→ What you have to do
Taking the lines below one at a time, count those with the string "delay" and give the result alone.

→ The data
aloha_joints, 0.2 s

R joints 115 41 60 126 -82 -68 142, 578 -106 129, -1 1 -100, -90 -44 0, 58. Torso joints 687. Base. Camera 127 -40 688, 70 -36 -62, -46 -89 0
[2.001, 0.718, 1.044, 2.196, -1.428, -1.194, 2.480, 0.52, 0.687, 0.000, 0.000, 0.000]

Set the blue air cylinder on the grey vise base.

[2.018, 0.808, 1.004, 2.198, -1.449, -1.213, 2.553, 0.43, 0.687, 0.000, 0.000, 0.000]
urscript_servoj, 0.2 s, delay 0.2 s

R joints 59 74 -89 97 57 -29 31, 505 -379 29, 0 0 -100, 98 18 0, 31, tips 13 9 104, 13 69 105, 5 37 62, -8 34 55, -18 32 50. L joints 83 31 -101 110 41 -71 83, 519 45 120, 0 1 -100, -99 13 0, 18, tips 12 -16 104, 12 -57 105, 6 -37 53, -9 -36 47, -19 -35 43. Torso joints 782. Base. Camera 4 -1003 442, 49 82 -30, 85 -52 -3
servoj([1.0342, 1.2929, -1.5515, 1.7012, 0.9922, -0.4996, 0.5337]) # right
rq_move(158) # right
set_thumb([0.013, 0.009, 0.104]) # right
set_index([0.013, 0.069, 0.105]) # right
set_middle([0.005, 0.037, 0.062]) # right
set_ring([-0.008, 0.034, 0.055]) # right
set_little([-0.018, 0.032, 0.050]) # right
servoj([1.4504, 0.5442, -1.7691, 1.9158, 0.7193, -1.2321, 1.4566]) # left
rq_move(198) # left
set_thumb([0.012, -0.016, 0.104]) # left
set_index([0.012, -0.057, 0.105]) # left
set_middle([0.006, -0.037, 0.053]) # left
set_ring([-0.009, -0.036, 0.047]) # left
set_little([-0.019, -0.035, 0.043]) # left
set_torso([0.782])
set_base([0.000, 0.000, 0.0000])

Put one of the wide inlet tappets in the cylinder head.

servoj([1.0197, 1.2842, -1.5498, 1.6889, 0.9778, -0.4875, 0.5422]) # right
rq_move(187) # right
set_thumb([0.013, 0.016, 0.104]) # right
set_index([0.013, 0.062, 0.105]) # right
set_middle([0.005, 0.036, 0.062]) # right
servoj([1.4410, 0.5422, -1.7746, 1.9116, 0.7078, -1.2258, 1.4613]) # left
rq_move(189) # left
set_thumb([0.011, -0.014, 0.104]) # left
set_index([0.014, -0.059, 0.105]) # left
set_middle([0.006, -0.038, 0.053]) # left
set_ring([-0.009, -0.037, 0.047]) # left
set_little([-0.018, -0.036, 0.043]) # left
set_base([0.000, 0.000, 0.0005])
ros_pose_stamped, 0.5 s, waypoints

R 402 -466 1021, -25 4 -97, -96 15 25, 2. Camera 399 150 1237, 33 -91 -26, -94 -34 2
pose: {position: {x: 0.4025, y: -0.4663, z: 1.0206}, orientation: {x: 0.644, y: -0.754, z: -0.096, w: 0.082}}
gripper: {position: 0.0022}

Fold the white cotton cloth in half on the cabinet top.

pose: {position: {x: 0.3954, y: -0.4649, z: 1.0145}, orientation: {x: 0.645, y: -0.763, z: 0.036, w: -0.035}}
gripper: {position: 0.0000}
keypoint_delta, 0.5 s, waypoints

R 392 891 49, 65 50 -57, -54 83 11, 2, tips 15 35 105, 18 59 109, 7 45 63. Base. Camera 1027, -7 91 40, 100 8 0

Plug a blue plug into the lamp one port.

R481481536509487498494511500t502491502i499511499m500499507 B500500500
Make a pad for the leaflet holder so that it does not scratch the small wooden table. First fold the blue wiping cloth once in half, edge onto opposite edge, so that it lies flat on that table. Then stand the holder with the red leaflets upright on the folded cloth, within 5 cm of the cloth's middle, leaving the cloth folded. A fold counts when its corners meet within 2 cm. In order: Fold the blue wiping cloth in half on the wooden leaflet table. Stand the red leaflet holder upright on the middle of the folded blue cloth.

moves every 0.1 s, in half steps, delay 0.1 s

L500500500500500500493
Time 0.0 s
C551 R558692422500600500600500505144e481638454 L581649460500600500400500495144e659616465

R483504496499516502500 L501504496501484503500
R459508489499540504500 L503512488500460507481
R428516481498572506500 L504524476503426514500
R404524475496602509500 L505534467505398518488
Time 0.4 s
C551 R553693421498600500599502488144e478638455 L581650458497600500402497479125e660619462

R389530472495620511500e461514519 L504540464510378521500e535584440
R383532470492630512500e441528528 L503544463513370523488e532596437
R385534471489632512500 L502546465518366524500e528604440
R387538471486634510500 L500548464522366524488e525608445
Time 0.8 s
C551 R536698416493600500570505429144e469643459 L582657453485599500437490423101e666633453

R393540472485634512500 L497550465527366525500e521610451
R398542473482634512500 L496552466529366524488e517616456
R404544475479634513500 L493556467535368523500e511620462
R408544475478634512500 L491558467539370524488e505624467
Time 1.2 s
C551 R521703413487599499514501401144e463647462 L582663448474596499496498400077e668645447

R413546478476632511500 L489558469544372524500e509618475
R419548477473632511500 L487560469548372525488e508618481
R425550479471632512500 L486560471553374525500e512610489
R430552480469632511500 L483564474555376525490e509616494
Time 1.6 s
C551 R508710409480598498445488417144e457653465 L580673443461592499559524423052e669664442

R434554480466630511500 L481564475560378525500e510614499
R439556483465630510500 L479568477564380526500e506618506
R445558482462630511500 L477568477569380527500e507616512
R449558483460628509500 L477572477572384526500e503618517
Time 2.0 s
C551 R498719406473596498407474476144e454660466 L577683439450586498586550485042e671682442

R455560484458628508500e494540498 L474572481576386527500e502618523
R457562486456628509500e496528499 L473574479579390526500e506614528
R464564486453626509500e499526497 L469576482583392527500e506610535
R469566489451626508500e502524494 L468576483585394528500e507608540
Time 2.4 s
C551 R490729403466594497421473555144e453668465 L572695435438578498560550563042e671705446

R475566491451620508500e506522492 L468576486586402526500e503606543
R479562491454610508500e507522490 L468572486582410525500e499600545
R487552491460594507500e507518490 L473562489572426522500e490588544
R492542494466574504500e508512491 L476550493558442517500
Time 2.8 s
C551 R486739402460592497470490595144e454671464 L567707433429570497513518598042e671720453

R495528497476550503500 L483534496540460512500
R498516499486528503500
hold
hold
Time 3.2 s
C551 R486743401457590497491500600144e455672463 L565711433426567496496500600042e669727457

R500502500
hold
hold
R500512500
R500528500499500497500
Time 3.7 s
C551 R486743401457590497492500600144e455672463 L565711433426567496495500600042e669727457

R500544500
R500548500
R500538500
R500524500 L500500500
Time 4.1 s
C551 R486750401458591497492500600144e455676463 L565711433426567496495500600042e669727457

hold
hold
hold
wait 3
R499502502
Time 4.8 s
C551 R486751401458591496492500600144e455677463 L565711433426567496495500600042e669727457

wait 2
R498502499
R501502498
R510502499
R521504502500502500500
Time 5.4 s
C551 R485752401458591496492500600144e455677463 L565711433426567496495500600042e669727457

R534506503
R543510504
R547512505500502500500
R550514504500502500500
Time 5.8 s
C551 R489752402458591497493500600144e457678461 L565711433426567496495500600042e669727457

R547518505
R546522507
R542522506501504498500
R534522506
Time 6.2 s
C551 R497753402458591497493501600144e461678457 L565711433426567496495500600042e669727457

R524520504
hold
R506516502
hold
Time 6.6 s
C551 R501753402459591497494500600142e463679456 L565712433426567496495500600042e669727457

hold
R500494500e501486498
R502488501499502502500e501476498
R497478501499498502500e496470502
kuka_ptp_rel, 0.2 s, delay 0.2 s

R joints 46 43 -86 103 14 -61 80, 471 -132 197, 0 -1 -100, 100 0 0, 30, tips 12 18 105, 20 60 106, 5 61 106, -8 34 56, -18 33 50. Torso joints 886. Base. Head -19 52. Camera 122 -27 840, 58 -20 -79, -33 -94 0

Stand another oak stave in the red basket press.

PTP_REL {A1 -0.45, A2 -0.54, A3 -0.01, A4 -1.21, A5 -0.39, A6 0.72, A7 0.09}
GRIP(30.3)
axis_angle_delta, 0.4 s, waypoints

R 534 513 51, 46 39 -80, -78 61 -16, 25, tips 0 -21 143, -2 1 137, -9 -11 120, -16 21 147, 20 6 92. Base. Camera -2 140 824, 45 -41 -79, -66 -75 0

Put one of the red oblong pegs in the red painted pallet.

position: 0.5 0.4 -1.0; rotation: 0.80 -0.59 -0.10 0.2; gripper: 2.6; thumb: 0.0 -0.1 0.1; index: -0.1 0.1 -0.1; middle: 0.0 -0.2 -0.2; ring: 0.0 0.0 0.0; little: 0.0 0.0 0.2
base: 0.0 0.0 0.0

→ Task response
3